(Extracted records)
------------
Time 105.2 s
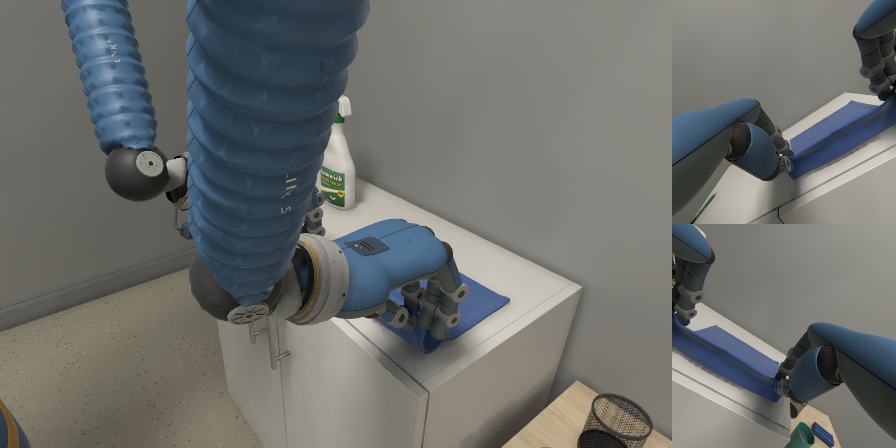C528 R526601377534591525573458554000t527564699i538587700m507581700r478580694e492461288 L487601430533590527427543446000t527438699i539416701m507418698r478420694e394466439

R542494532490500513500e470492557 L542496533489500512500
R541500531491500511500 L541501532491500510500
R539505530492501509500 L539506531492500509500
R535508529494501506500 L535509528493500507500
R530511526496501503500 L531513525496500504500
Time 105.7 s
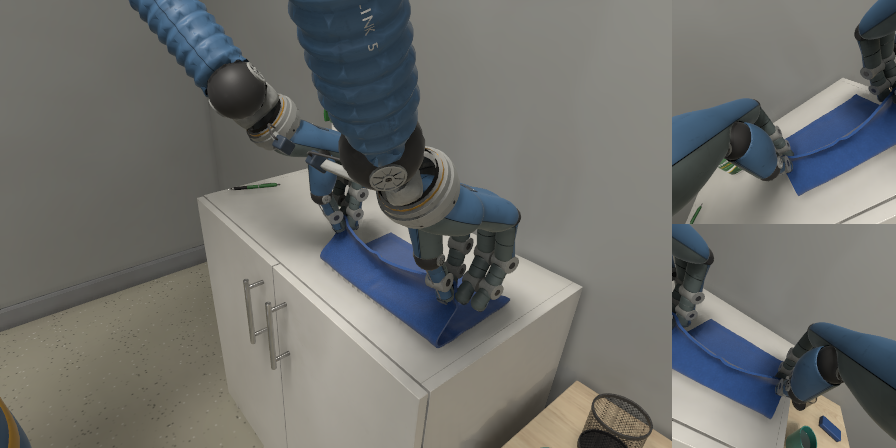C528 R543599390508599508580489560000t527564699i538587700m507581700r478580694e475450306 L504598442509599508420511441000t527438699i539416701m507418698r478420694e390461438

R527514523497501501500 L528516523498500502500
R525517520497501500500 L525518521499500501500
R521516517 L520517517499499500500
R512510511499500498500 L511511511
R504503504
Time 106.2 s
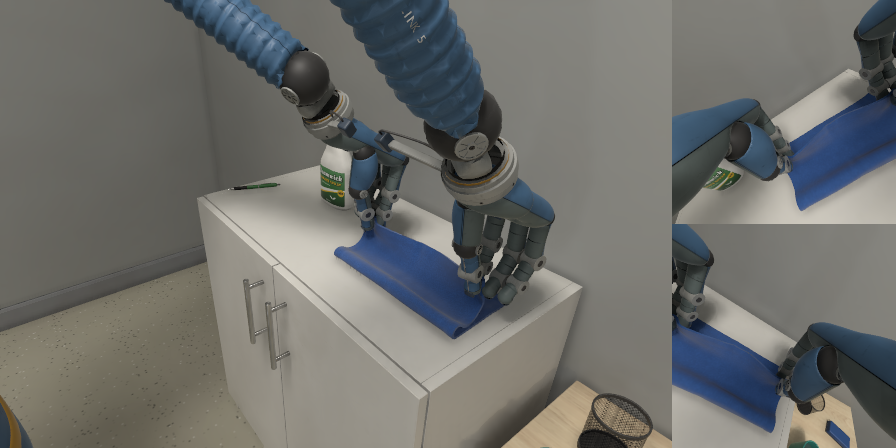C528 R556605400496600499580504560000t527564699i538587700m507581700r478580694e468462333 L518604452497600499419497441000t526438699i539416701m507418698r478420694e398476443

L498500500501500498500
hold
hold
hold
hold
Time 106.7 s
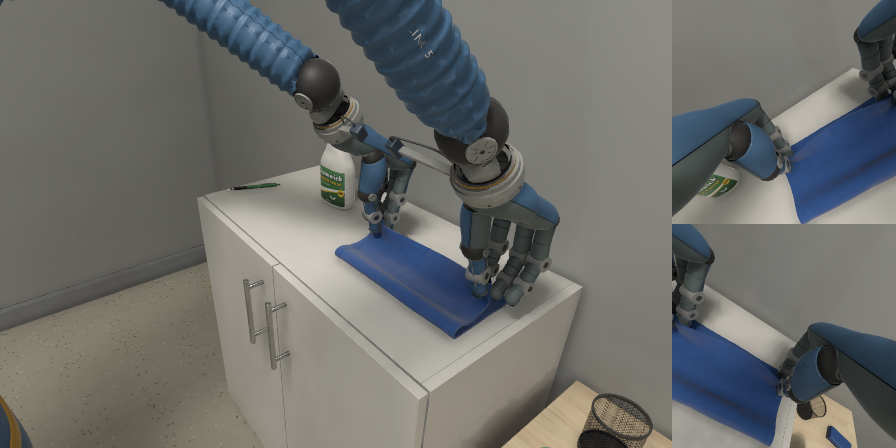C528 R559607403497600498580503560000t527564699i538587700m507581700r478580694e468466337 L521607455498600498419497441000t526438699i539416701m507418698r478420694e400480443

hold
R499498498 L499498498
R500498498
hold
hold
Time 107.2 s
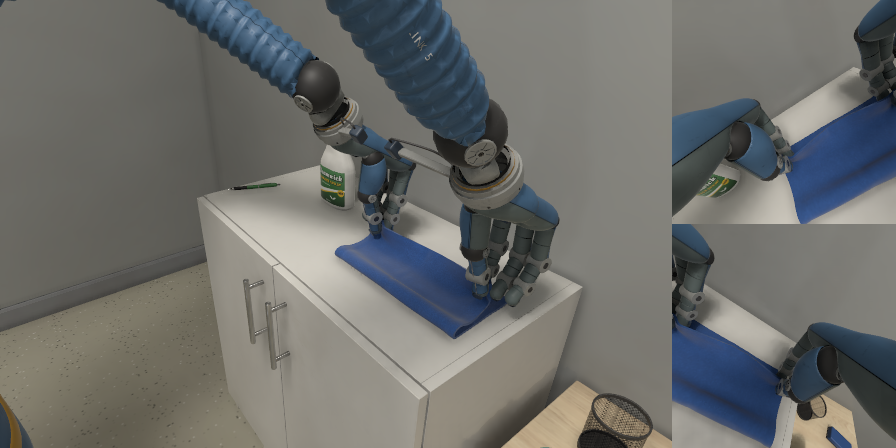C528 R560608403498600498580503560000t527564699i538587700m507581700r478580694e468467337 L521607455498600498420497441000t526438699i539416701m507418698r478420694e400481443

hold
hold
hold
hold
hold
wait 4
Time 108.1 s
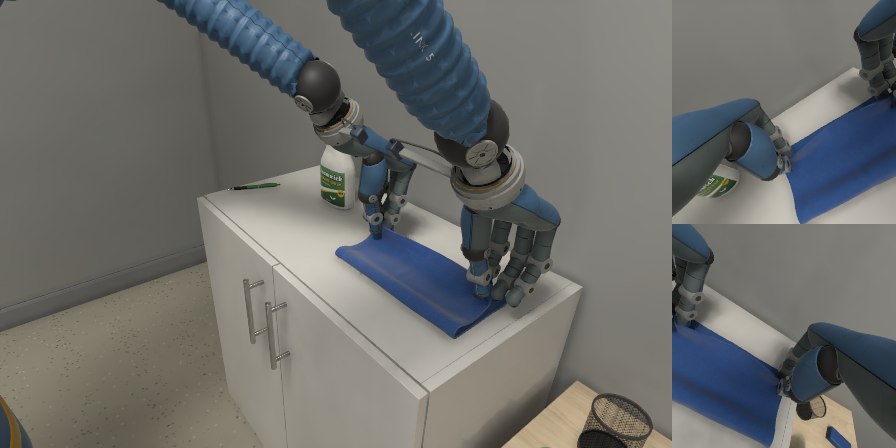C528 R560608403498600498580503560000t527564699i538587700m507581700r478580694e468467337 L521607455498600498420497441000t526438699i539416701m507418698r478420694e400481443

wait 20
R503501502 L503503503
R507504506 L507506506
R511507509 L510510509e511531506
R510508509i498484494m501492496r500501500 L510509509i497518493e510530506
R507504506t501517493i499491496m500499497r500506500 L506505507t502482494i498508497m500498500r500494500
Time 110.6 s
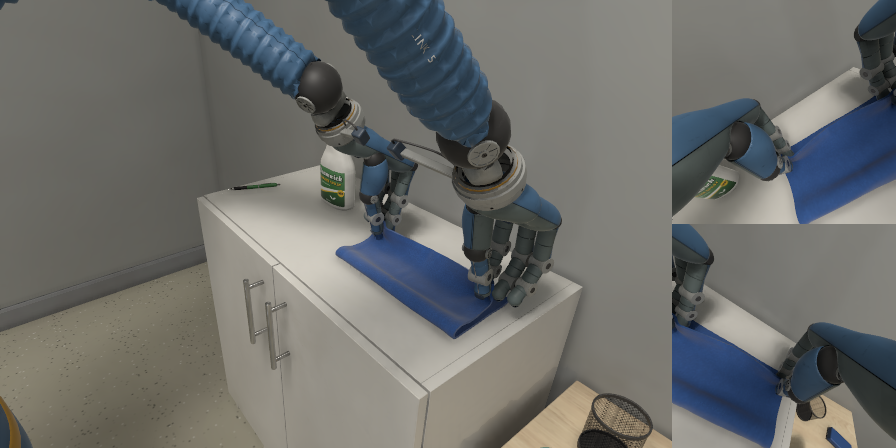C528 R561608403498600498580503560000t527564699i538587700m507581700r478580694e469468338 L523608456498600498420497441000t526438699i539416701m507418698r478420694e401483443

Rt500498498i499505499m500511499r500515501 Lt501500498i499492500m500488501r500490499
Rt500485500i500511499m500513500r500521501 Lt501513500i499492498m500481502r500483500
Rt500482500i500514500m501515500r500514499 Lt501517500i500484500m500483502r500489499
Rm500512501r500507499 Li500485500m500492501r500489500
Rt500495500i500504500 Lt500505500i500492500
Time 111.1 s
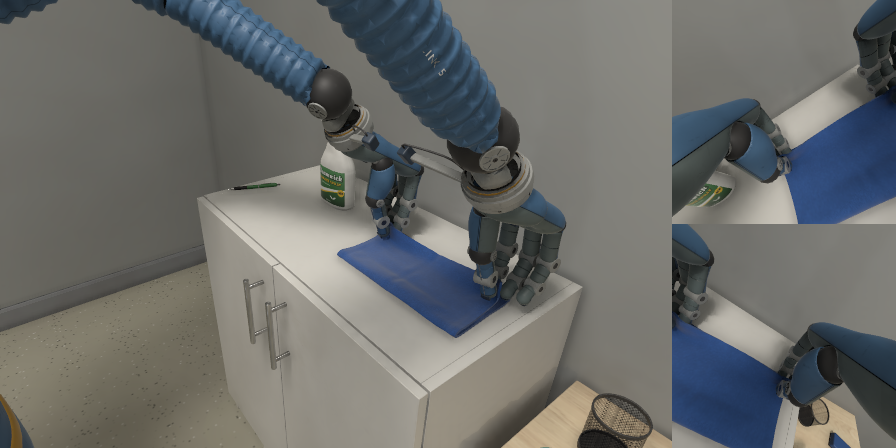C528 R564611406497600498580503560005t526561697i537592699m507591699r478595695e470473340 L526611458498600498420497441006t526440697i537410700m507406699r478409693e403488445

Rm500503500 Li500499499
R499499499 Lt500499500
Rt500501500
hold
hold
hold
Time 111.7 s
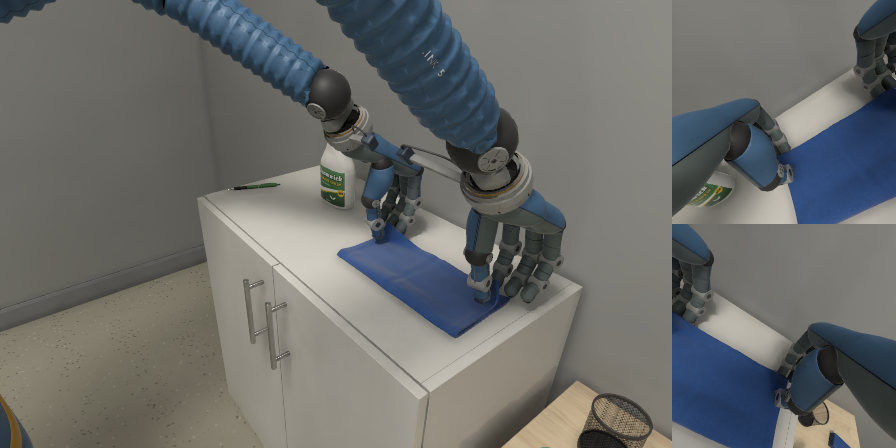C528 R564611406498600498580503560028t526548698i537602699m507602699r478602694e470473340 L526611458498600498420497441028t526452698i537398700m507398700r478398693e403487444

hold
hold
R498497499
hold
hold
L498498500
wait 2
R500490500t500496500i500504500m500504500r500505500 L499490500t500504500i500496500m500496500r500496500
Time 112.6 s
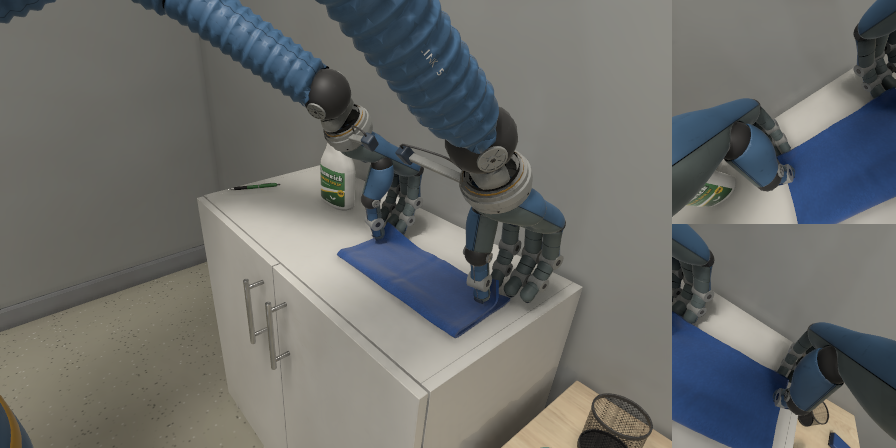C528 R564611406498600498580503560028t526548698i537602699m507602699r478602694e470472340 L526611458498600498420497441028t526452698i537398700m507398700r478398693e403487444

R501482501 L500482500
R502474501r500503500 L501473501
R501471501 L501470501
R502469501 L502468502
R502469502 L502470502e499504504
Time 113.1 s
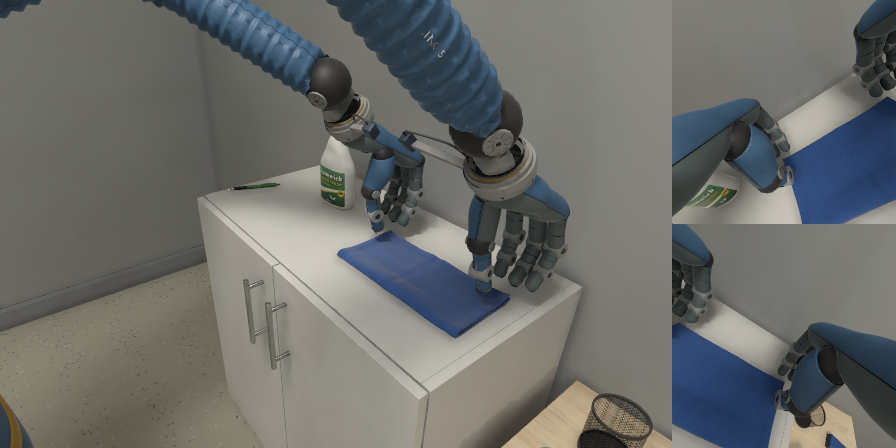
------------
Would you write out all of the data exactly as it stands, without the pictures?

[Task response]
Time 105.2 s
C528 R526601377534591525573458554000t527564699i538587700m507581700r478580694e492461288 L487601430533590527427543446000t527438699i539416701m507418698r478420694e394466439

R542494532490500513500e470492557 L542496533489500512500
R541500531491500511500 L541501532491500510500
R539505530492501509500 L539506531492500509500
R535508529494501506500 L535509528493500507500
R530511526496501503500 L531513525496500504500
Time 105.7 s
C528 R543599390508599508580489560000t527564699i538587700m507581700r478580694e475450306 L504598442509599508420511441000t527438699i539416701m507418698r478420694e390461438

R527514523497501501500 L528516523498500502500
R525517520497501500500 L525518521499500501500
R521516517 L520517517499499500500
R512510511499500498500 L511511511
R504503504
Time 106.2 s
C528 R556605400496600499580504560000t527564699i538587700m507581700r478580694e468462333 L518604452497600499419497441000t526438699i539416701m507418698r478420694e398476443

L498500500501500498500
hold
hold
hold
hold
Time 106.7 s
C528 R559607403497600498580503560000t527564699i538587700m507581700r478580694e468466337 L521607455498600498419497441000t526438699i539416701m507418698r478420694e400480443

hold
R499498498 L499498498
R500498498
hold
hold
Time 107.2 s
C528 R560608403498600498580503560000t527564699i538587700m507581700r478580694e468467337 L521607455498600498420497441000t526438699i539416701m507418698r478420694e400481443

hold
hold
hold
hold
hold
wait 4
Time 108.1 s
C528 R560608403498600498580503560000t527564699i538587700m507581700r478580694e468467337 L521607455498600498420497441000t526438699i539416701m507418698r478420694e400481443

wait 20
R503501502 L503503503
R507504506 L507506506
R511507509 L510510509e511531506
R510508509i498484494m501492496r500501500 L510509509i497518493e510530506
R507504506t501517493i499491496m500499497r500506500 L506505507t502482494i498508497m500498500r500494500
Time 110.6 s
C528 R561608403498600498580503560000t527564699i538587700m507581700r478580694e469468338 L523608456498600498420497441000t526438699i539416701m507418698r478420694e401483443

Rt500498498i499505499m500511499r500515501 Lt501500498i499492500m500488501r500490499
Rt500485500i500511499m500513500r500521501 Lt501513500i499492498m500481502r500483500
Rt500482500i500514500m501515500r500514499 Lt501517500i500484500m500483502r500489499
Rm500512501r500507499 Li500485500m500492501r500489500
Rt500495500i500504500 Lt500505500i500492500
Time 111.1 s
C528 R564611406497600498580503560005t526561697i537592699m507591699r478595695e470473340 L526611458498600498420497441006t526440697i537410700m507406699r478409693e403488445

Rm500503500 Li500499499
R499499499 Lt500499500
Rt500501500
hold
hold
hold
Time 111.7 s
C528 R564611406498600498580503560028t526548698i537602699m507602699r478602694e470473340 L526611458498600498420497441028t526452698i537398700m507398700r478398693e403487444

hold
hold
R498497499
hold
hold
L498498500
wait 2
R500490500t500496500i500504500m500504500r500505500 L499490500t500504500i500496500m500496500r500496500
Time 112.6 s
C528 R564611406498600498580503560028t526548698i537602699m507602699r478602694e470472340 L526611458498600498420497441028t526452698i537398700m507398700r478398693e403487444

R501482501 L500482500
R502474501r500503500 L501473501
R501471501 L501470501
R502469501 L502468502
R502469502 L502470502e499504504
Time 113.1 s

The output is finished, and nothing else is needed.